Times have not always been bad. I have a great wife and though I don’t experience joy very often (not her fault – get your minds out of the gutter),there has been enough happiness to make existence better than the option. Is that the case now? I don’t know – especially if this surgeon is lying to me and my drop foot is permanent. A reminder of my failure with every step I take? Tough for me to deal with.

Damn this situation. Damn, damn, damn. It’s hard to believe how bad things can seem until they get worse.

Bassett, the anxiety is magnifying things, do not let it control you. You had good reasons for getting a fusion, the drop foot DOES NOT negate that. A drop foot can be handled by a good ankle -foot orthosis, and although nerves take their own sweet time in healing, they can heal. It is important to note that the things that can prompt a spinal fusion ( like intractable pain) can be really hard to manage, a drop foot is an improvement, it can be managed mechanically.

I’d like to believe that. Is there really such a thing as a good AFO. The ones I’ve seen do nothing to bring back any level of athletic ability. Because of the nerve damage in my right foot, I can’t even wear a closed-toe shoe. It hurts like hell to wear a sock or pull a sheet over those toes. At least the pain meds allowed me to do something other than watch TV all day, though that’s what I had done for more than 5 years since my last surgery.

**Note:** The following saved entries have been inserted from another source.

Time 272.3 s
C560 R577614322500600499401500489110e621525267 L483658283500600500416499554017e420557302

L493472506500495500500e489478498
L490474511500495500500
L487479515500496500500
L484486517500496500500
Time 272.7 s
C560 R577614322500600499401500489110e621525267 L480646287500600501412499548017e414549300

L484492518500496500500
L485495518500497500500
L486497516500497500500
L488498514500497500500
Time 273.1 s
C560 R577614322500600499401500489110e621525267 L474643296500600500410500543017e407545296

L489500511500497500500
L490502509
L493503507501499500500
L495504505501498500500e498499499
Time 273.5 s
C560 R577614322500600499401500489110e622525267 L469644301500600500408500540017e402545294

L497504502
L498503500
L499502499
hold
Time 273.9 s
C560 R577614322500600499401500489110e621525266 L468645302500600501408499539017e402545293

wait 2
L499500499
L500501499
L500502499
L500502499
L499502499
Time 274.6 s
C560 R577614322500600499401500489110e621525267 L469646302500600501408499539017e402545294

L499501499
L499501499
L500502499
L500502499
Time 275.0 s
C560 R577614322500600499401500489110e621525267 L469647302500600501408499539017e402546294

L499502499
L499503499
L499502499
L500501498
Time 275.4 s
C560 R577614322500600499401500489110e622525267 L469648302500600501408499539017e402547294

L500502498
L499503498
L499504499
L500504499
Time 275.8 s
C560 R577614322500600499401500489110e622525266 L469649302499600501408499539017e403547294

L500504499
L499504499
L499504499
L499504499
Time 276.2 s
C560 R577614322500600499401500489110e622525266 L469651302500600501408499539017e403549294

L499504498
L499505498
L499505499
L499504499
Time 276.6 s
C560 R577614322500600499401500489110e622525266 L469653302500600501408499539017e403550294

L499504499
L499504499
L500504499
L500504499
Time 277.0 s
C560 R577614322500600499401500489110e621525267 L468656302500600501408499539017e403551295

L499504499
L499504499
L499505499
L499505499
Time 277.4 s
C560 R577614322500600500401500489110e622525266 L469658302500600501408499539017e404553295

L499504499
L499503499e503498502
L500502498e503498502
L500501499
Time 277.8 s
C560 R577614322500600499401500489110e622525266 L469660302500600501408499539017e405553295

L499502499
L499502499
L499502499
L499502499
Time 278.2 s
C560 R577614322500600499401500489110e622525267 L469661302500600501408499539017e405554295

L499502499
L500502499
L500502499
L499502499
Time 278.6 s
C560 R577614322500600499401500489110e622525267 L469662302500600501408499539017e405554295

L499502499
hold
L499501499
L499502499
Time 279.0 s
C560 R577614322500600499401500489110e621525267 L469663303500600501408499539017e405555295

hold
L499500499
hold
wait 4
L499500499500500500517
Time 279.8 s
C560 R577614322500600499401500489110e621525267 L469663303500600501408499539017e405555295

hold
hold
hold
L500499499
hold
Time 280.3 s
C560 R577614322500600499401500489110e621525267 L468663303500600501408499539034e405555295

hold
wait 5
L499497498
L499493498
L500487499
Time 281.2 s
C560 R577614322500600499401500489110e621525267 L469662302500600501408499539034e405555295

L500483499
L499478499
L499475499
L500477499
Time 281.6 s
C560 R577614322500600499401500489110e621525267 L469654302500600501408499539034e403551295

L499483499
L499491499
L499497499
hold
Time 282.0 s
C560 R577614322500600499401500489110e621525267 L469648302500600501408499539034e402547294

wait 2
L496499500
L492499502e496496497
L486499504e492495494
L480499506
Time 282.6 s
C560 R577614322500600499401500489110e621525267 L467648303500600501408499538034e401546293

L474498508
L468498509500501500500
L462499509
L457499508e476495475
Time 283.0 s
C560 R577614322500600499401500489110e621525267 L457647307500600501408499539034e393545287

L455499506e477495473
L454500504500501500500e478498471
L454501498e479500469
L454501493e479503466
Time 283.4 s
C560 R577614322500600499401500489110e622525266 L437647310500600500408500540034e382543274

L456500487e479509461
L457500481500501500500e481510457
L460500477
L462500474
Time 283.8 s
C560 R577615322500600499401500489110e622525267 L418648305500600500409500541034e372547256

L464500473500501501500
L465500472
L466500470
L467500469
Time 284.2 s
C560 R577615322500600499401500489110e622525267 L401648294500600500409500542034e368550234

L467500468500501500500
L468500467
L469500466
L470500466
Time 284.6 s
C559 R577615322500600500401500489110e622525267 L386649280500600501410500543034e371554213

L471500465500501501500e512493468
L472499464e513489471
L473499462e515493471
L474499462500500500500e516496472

It’s hard to see a good way out of this. I need to go to bed.

basset hound, I’m sorry you’re going through this.

[mod]Since threads asking for opinions, advice, and anecdotes about both physical and mental health issues go in IMHO, I’ll move this there for you.[/mod]

twickster, MPSIMS moderator

Some of the things I faced with my L4-5 back surgery:
1.Depression over loss of flexibility and some leg drop.
2.feeling Vulnerable and wondering what will happen to my body next.
3.Anxiety like you wouldn’t believe over the above.
Gave up and got some medication for anxiety and feel a lot better I don’t think there is anything wrong with some meds to help you thru the rough spots- but thats only MHO.
Sometimes you just have to admit your never going to be the same as you were before. It’s hard and scary. It took me over a year to be back to say 90% of what I was.
I always try to think of how lucky I am to not be in constant pain that surgery could not fix…in that way your really lucky.

It would be nice to find a silver lining here, grumpygramma, but I still have quite a bit of pain in my back (though the intensity comes and goes). Aside from the drop foot, which outweighs all the other problems combined, I have to take a large amount of Lyrica to deal with the increased pain in my right foot. Maybe that will get better. I’ll probably need it to if I ever have to wear an AFO on my drop foot. I’d look mighty foolish with a sandal on my right foot and an AFO on my left. That’s not a situation that will ever happen, though.